High-Interest Debt Can be Challenging, Here is How to Tackle it

By  //  October 29, 2019

When lenders borrow you money, interest is the way by which they secure their risk, and also a little price to pay for coming through for you when you need funds.

When lenders borrow you money, interest is the way by which they secure their risk, and also a little price to pay for coming through for you when you need funds.

But, sometimes, the interest charged on some loans, cards can be so heavy that borrowers would wish they never received the money in the first place.

Indeed, some of us have combated debts at some points in our lives, but the few of us who have had to deal with high-interest debts can attest to the special kind of difficulty that comes with these types of debt.

Imagine making a hefty monthly payment, only to see your principal balance going down sluggishly just because a large chunk of what you pay serves as the interest.

Doesn’t sound like a good scenario, right? Such is the challenge faced by people tackling higher interest rates debts, including higher interest credit card, expensive auto loans, and mortgages.

Though paying off higher interest rate debts quickly is a good way to save you from the problem and help you save money in the long run, sometimes, it may not be the best way of combating the challenge.

So here are some methods for you to use whenever you find yourself in this position.

Request for a lower interest rate

Yes, it can be that easy. Sometimes, all you need to get out of the challenge you are facing could be a simple negotiation procedure.

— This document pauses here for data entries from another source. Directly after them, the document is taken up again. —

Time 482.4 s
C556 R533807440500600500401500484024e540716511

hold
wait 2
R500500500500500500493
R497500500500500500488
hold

Reach out to them and let them understand your position. Sometimes, the high interest you are paying could be a result of your bad credit score; so immediately you see that your score is approaching an enticing number; you can set up a meeting with them.

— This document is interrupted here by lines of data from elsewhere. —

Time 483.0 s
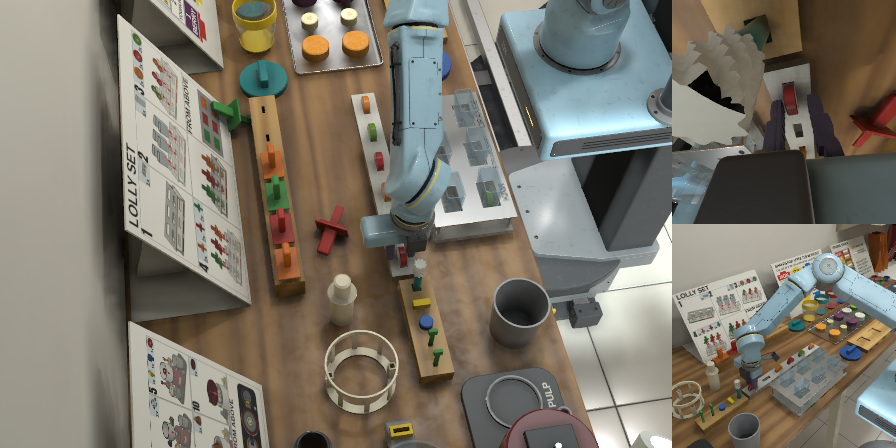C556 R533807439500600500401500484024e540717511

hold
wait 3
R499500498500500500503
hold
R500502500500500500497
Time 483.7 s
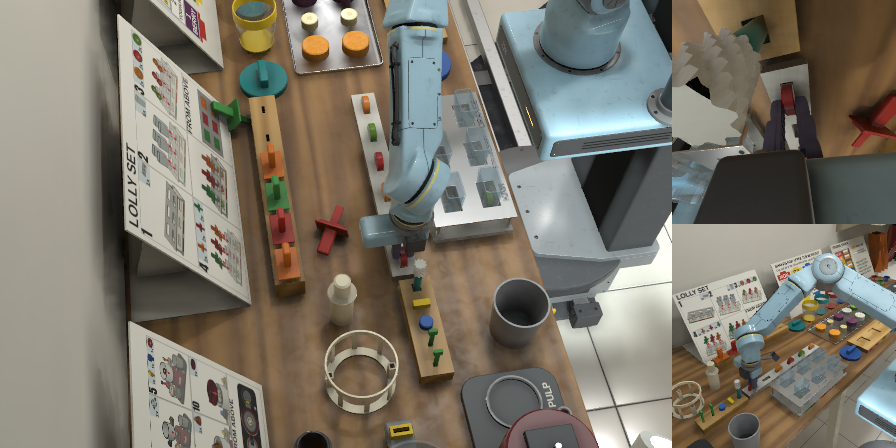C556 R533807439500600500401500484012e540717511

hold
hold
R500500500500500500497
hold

Now here’s the catch. Lenders will not just be willing to back down on a previously agreed rate just because it’s you who’s asking, which means you need to offer something in return. In this case, an agreement to pay off the principal amount earlier than agreed.

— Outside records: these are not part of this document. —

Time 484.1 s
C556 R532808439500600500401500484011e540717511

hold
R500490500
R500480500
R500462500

For instance, if your loan remaining loan term is, say, two years, and you approach them with this offer stating that you are ready to pay off the remaining debt within a period of 6 months to 1 year, then, there is a big chance they might be willing to accept your deal of a lower interest rate.

After all, you are cutting their risk from long term to a very short amount of time. Sometimes, to aid your negotiations, you may need to tap into some government-backed debt negotiation schemes like an IVA agreement, to ensure that your creditors may treat you with more leniency. 

Transfer the balance to a low-interest rate card

If your high-interest rate debts come in the form of credit cards, why not try transferring the balance to a zero or low-interest rate card?

A few interest-free or low-interest months could make a world of difference in your balance. With an excellent credit score, chances are you may qualify for a good balance transfer interest rate.

Tackle the smaller debts first

Imagine having to deal with both small and hefty debts, low-interest rate, and high-interest rate debts all at once? While the difficulty of the high-interest rate debt could tempt you to pay it off first, sometimes, it is better to leave it and tackle the smaller debts first.

Paying off some smaller debts would free up money to put toward your larger, high-interest rate debts. To do this, make a list of all your debts, and categorize them based on which can be paid now and which must wait. After this step, start paying off the smaller ones.

Wait it out

If you cannot squeeze out any extra cash from your already scheduled budget and you don’t seem to have an alternative income stream too, you may have to halt your debt-free goals for a few months.

For now, stick with making the minimum payments on your cards, so that you don’t ruin your score.

As for the high-interest debts; yes, you’ll be wasting money on interest, but if you cannot afford to pay off your high-interest rate debt right now, then you simply cannot afford it.

Wait a few months and reassess your budget to see what expenses you can forego to improve the amount of cash you have available.

Even if your creditors are chasing after you with a capquest debt collector or a PRA group, let them know that you are currently incapable of meeting your loan terms, and if they wouldn’t give you a break, you can invoke the IVA scheme. But before you do that, be sure to shop around for the best IVA companies near you. 

Increase your payment

If you are tackling a high-interest rate debt, now is not the time to stick with minimum payments because the bulk of your monthly payments goes toward interest; instead, you have to pay as much as you can every month so that you can start to make noticeable progress toward paying off high-interest rate debts.

Remember, the more you pay, the smaller your principal balance becomes.